Around the time my girlfriend got jealous, we got on to the subject of how many people each of us had been with. She was shocked by my number. So dismayed she refused to tell me her number.
Since then she’s been very apprehensive toward me. She didn’t outright forbid me from seeing my ex, but told me she was uncomfortable with it, so I didn’t go. She now constantly wants to know what I’m doing and who I’m with, and though she’s timid about it, is clearly upset if I socialize with any women.
I want to confront her about this, especially because I have not given her a reason to distrust me, but I fear that would drive her away. I want to work at this relationship, and I want her to be able to trust me, I’m just not sure how.
Dear S: Here’s the math, and it isn’t good: You haven’t changed. What has changed is your girlfriend’s understanding of who you are.
That understanding changed because you were honest and transparent about your history.
Her response to your transparency was to choose not to be transparent with you. Or trust you.
Her response was also to doubt herself.
But she didn’t say, “Now that I know how many women you’ve dated, I feel as if I can’t measure up to your exes.” That’s not a promising confession, either – insecurity can’t be fixed by anyone except the person who feels it – but at least it would be honest about where you and she stand.
And it would be on the right side of important boundaries.
Instead, she dumped her self-doubt outward onto you, and decided you can’t be trusted to value her. To fear you’re inadequate is a terrible feeling, obviously, so it’s going to feel (marginally) better to create an external villain. But it’s not fair to you to be scapegoated, and it’s not your job to manage her insecurities.
You can take reasonable offense at her thinking so little of you – or take a compassionate view of her thinking so little of herself.

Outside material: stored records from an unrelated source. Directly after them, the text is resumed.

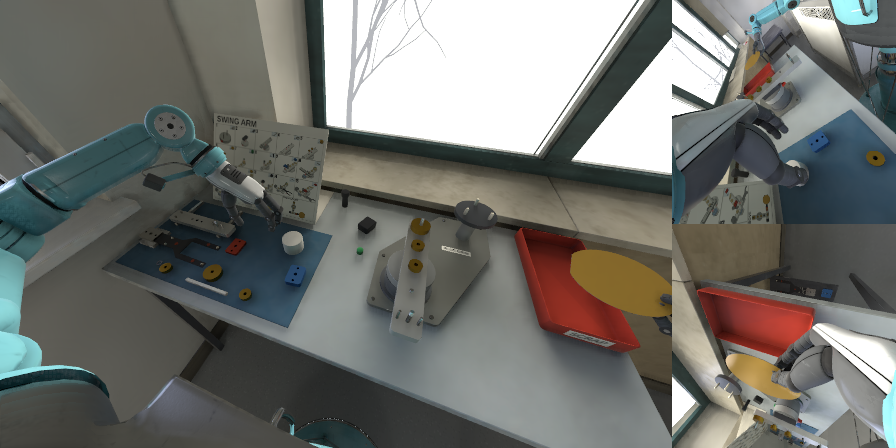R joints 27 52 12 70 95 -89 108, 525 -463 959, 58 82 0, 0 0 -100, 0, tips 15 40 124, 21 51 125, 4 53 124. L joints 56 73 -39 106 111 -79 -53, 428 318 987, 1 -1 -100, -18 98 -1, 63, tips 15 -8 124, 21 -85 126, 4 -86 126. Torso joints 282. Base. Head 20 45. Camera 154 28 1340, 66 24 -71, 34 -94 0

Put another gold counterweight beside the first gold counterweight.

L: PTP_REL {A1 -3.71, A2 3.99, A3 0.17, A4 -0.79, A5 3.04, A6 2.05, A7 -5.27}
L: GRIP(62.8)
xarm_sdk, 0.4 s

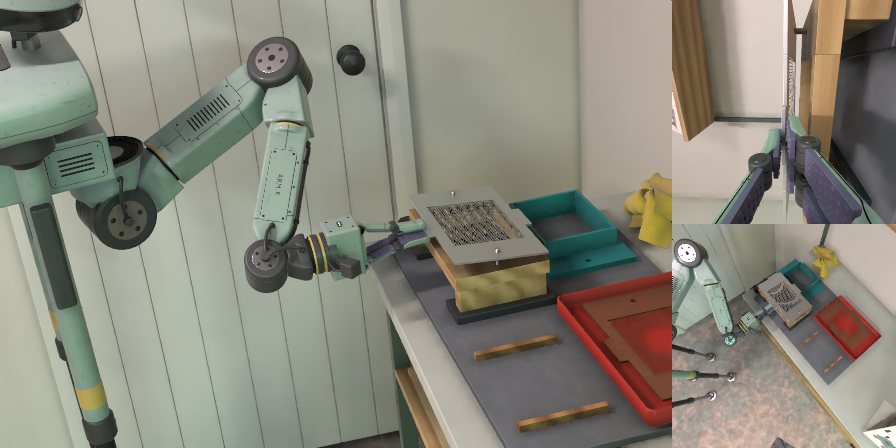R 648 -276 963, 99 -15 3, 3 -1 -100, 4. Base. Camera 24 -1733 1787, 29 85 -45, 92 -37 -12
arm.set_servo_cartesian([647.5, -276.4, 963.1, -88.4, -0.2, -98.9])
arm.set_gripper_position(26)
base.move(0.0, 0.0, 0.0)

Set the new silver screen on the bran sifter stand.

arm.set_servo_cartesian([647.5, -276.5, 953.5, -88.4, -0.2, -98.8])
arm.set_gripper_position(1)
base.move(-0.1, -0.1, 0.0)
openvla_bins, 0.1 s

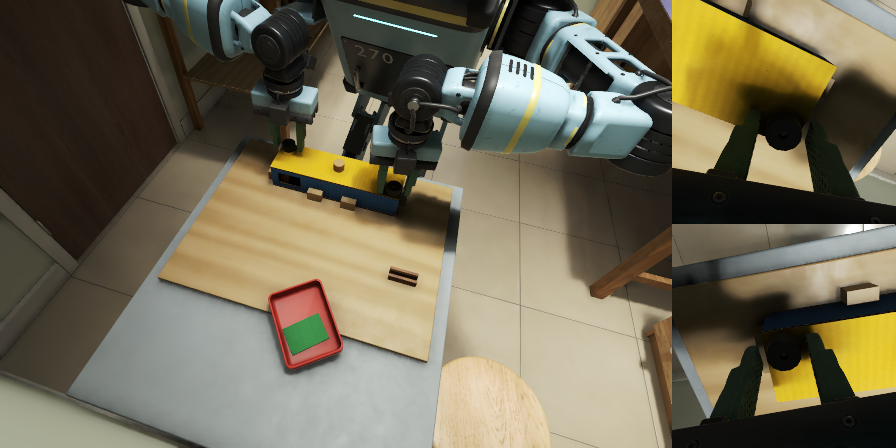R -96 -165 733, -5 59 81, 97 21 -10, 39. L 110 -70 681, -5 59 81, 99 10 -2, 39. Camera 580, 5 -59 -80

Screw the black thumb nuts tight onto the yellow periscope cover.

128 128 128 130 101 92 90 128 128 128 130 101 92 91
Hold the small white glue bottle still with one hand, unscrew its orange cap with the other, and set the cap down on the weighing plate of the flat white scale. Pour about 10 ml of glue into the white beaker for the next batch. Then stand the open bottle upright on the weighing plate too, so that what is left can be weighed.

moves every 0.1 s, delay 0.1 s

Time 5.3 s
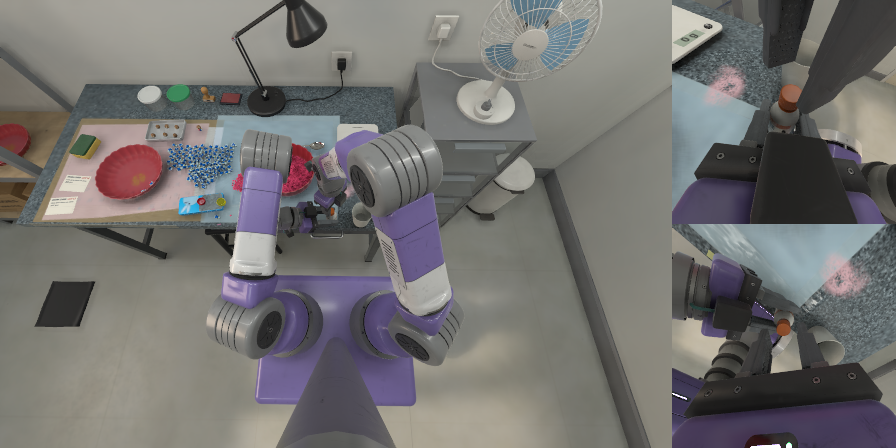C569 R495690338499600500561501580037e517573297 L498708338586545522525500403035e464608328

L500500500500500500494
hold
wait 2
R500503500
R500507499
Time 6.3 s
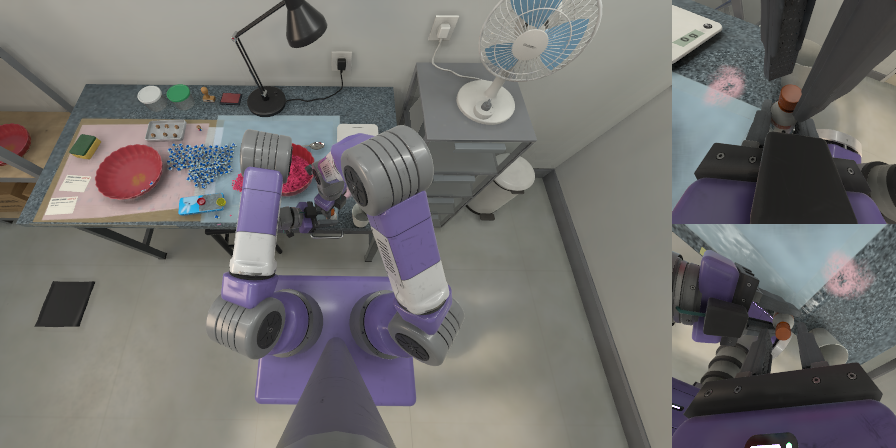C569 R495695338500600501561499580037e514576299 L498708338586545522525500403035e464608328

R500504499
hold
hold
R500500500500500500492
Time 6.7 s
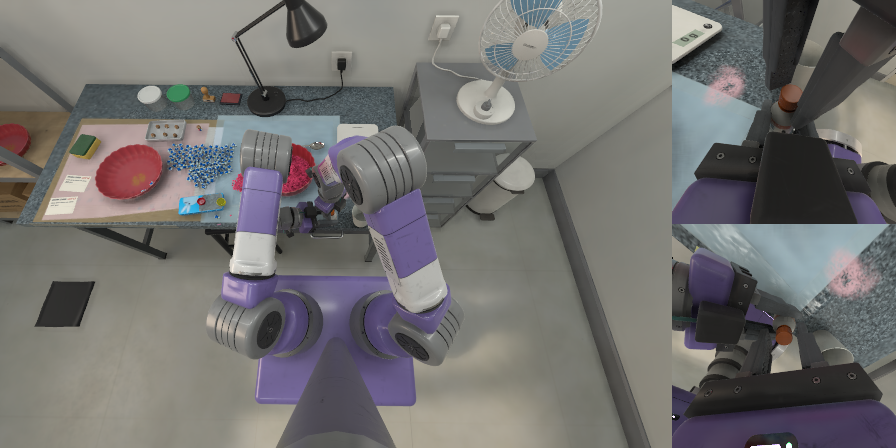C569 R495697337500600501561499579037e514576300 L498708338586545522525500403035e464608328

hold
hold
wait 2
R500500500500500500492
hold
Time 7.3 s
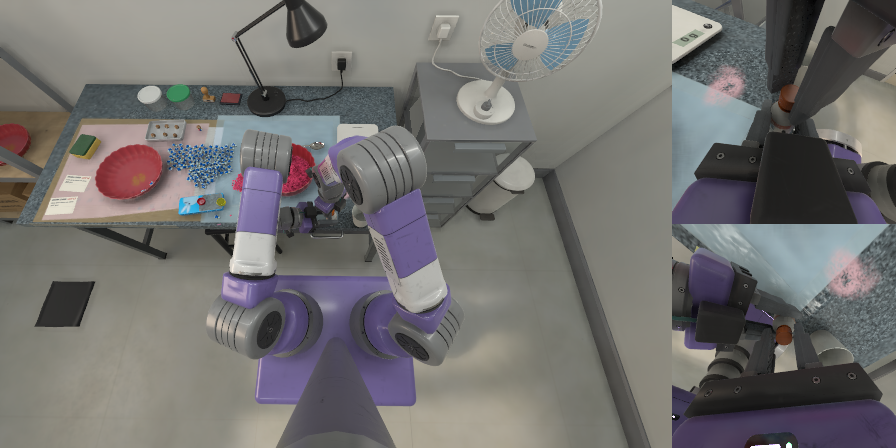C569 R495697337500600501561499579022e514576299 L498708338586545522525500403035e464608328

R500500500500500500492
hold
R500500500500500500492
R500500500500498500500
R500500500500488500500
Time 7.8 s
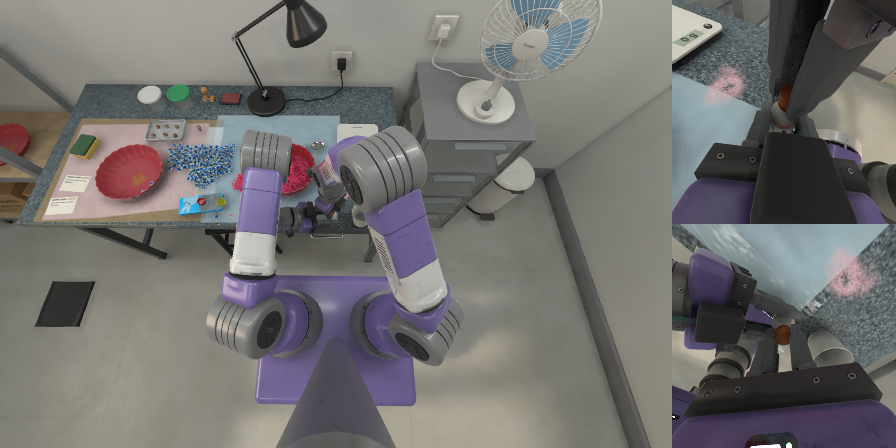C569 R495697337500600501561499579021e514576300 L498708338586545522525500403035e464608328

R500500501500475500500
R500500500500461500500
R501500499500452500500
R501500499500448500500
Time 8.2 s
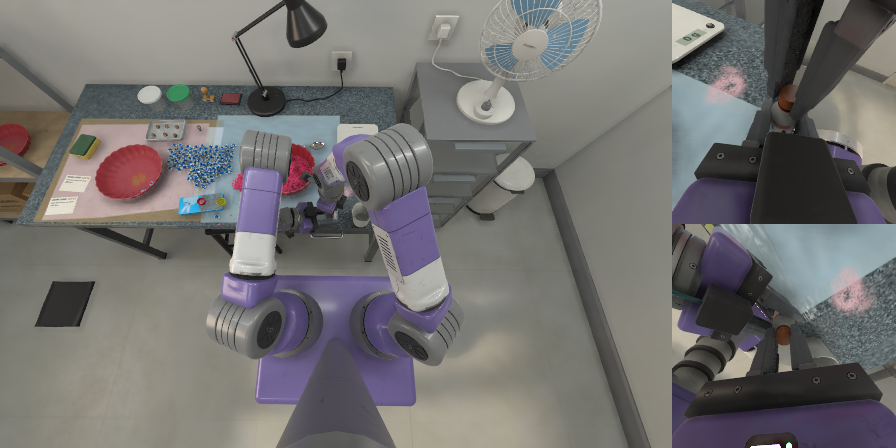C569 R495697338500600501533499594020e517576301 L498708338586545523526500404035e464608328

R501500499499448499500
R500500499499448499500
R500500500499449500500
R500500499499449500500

Either way, though, it’s not something you can fix by defending your trustworthiness; proving yourself through cohabitation or marriage or reproduction (please, no); avoiding all women but her; painfully dropping friends (they have feelings, too!); or documenting your every move.
Healthy people, for current and future reference, won’t ask you to do the undoable or surrender to their control. Both are the beginning of various abusive ends. Timidity does not pre-empt that, because the taproot of abuse isn’t forcefulness, it’s the belief one is entitled to control others’ actions.
Again, this is a trust breakdown that occurred entirely within her, and she’s putting pressure on you to fix it. Despite having options she rightly controls: She can make peace with your past; wait and see without telling you what to do; or break up with you knowing she no longer trusts you.
All you can do, meanwhile, is keep being yourself. Honestly and transparently so. And decide how long you intend to wait for her to address a problem she isn’t yet willing or able to recognize she has.